Цецилия ахнула. И в самом деле: Надя Румянцева из расформированного Института красной профессуры! А муж ее был видным теоретиком, ну, как же, Румянцев Петр, кажется, Васильевич. Его еще называли "в кругах" – Громокипящий Петр! Пережевывая остатки "Земляничного", Цецилия поймала себя по крайней мере на трех грехах: во-первых, вступила в контакт с очередью, хоть и зарекалась никогда этого не делать; во-вторых, подумала о Петре Румянцеве не как о враге народа, а просто как об очень порядочном теоретике марксизма-ленинизма; в-третьих, подумала о нем в очень далеком прошедшем времени, "был", как будто вошедший под эти своды уже не вполне и существует, а значит, и он, ее любимый, ее единственный свет в окне, ее мальчик, как она всегда его мысленно называла, тоже не вполне существует, если не...
К окошку она подошла совсем незадолго до закрытия. Там сидела женская особь в гимнастерке с лейтенантскими петлицами.
– Фамилия! Имя! Отчество! Статья! Срок! – прогаркала она с полнейшим автоматизмом.
– Градов Кирилл Борисович, 58-8 и 11, десять лет, – трепеща пробормотала Цецилия, просовывая в окошко свой кулек.
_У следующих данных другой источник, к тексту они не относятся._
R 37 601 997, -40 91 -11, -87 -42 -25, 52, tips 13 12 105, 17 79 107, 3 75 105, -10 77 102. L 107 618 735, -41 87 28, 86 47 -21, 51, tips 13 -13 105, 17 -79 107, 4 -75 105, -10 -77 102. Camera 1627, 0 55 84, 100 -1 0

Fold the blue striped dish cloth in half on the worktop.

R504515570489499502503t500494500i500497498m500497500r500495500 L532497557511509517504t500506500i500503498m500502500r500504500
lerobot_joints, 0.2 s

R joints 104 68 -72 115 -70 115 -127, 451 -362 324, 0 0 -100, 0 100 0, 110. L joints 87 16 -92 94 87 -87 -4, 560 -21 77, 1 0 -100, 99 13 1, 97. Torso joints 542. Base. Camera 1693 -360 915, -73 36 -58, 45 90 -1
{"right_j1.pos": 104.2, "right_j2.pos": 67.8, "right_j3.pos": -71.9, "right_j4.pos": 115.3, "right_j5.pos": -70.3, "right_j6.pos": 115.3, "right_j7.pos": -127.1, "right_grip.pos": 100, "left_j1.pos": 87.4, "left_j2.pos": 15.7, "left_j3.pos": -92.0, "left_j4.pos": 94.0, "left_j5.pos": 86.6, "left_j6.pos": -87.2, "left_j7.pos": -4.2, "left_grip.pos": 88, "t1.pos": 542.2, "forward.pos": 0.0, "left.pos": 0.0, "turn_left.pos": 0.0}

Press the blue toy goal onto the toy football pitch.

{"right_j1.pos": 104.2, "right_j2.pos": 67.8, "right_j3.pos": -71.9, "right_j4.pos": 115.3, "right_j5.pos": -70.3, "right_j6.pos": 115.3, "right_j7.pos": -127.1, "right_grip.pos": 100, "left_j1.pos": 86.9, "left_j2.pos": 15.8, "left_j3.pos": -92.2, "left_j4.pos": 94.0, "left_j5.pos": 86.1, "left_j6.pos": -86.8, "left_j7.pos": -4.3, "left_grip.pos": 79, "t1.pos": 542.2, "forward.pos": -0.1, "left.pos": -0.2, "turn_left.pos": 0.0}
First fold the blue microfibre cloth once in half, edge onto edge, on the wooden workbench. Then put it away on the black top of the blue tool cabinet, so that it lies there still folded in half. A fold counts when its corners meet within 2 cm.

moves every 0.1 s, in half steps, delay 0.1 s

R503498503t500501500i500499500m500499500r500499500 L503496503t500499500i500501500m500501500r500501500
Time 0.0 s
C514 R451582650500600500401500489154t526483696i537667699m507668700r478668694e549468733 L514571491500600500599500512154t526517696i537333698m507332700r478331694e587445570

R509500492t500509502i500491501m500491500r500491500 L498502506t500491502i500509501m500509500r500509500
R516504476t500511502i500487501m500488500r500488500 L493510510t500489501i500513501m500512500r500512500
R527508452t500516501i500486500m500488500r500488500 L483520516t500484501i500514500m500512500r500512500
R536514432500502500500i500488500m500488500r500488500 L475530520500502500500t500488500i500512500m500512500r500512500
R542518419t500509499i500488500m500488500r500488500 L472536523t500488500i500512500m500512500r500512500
– Громче! – гаркнула чекистка.
Она повторила громче любимое имя с омерзительным наростом контрреволюционной статьи. Чекистка захлопнула окошко: так полагалось, чтобы не видели, каким образом производится проверка. Потянулись секунды агонии. Менее чем через минуту окошко открылось, кулек был выброшен обратно.
– Ваша посылка принята быть не может!
– Как же так?! – вскричала Цецилия. Белая кожа ее немедленно вспыхнула, веснушки придали пожару дополнительно будто потрескивающего огня. – Почему?! Что с моим мужем?! Умоляю вас, товарищ!
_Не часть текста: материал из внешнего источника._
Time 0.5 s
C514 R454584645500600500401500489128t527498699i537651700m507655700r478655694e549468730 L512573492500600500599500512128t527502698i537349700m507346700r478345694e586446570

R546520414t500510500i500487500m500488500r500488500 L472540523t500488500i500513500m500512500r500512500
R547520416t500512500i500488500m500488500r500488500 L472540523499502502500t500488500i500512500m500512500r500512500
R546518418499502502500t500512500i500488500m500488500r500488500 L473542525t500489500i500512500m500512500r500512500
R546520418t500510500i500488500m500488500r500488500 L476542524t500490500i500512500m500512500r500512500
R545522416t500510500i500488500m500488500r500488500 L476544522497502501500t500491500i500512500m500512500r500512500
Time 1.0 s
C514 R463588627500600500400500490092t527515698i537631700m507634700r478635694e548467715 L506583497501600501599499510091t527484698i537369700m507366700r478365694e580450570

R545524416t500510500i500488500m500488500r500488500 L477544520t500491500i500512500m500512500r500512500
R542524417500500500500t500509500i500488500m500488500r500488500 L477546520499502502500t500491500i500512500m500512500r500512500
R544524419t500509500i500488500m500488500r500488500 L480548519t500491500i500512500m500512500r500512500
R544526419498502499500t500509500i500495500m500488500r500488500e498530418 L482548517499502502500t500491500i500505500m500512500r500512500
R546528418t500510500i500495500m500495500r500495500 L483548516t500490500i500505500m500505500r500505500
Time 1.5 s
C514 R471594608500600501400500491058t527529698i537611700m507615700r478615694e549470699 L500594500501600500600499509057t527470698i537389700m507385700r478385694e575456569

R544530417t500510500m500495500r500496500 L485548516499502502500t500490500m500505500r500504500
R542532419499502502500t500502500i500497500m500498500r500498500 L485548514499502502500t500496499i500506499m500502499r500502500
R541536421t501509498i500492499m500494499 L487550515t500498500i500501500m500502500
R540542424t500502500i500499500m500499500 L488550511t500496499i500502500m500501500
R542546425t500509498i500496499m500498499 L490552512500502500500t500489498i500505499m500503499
– Никакой информацией не располагаю. Наводите справки, где положено. Не задерживайтесь, гражданка! Следующий! – бесстрастно и привычно прогаркала чекистка.
Цецилия совсем потеряла голову, продолжала выкрикивать что-то совсем уже не подходящее к моменту:
– Как же так?! Мой муж вообще ни в чем не виноват! Он скоро будет освобожден! Пойдет на фронт! Я протестую! Бездушный формализм!
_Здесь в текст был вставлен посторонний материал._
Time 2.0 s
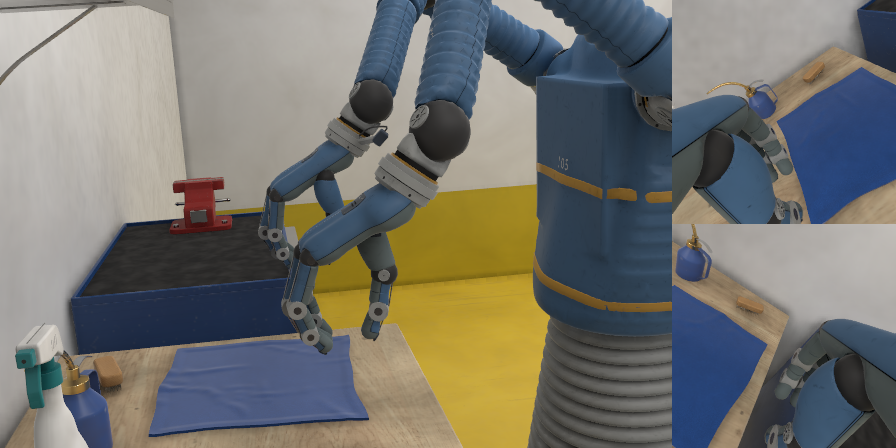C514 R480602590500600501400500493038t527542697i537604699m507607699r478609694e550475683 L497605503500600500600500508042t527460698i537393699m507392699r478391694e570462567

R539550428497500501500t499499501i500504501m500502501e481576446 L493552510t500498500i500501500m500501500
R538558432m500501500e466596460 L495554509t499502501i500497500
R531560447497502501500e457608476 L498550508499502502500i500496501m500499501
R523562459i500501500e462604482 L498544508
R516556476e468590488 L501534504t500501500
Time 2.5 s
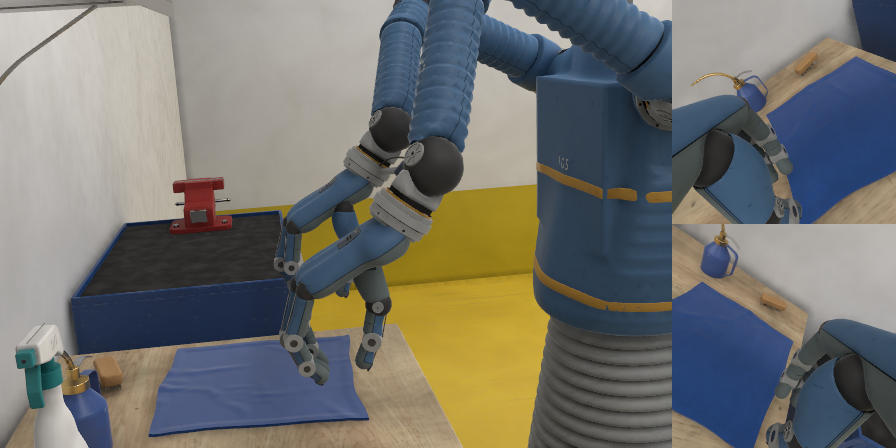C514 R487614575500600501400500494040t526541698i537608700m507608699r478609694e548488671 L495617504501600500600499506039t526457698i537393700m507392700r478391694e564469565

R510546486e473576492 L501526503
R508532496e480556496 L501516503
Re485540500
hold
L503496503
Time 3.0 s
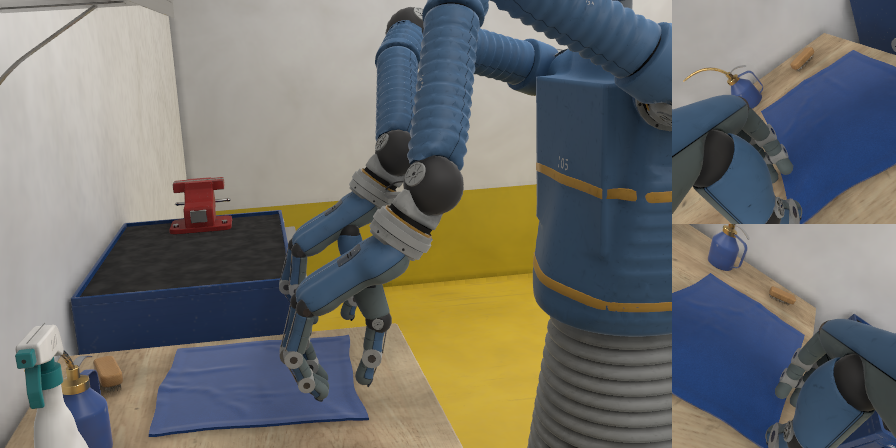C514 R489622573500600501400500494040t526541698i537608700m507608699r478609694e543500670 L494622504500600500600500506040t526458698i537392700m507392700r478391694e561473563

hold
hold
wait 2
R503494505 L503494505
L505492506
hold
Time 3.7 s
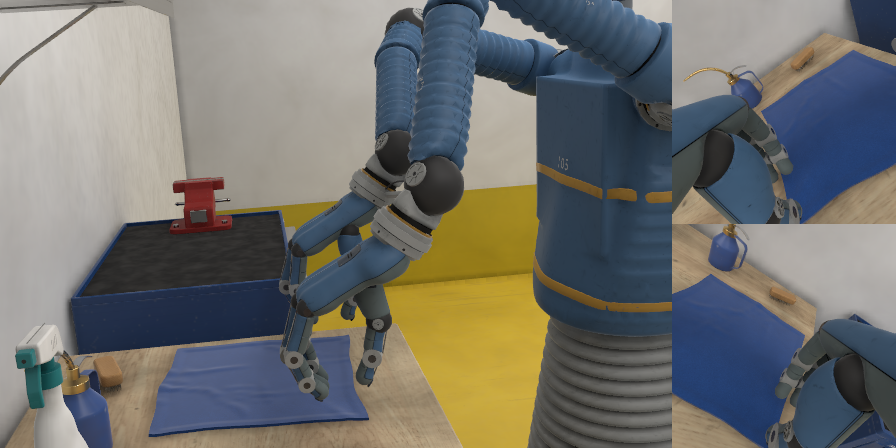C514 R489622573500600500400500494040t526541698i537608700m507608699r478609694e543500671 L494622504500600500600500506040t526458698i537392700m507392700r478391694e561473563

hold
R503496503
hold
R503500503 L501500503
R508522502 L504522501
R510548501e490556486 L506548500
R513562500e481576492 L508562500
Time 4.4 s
– Проходите, гражданка! Не задерживайте других! – вдруг резко, со злостью прокричал сзади голос молодой женщины, что рыдала утром по поводу "осуждения без права переписки". Очередь зашумела, сзади надавливали. Цецилия совсем уже потеряла голову, схватилась за полку перед окошком, пыталась удержаться, визжала:
– Он жив! Жив! Все равно он жив! На зло вам всем!
На шум подошел один из двух дежуривших у дверей брюхатых сержантов, ухватил шумящую еврейку за оба плеча, рванул, оттащил от окна.
Было уже совсем темно, когда Надежда Румянцева выбралась из тюремной приемной, и тоже ни с чем, вернее, с тем же, с чем пришла, – с пакетом продуктов для мужа.
Проклиная про себя "коммунистическую сволочь" (вчерашняя комсомолка, став жертвой режима, и не заметила, как быстро докатилась до белогвардейских словечек), она потащилась к трамвайной остановке и вдруг увидела в маленьком скверике сидящую на скамье, расплывшуюся в полной прострации Цилю Розенблюм.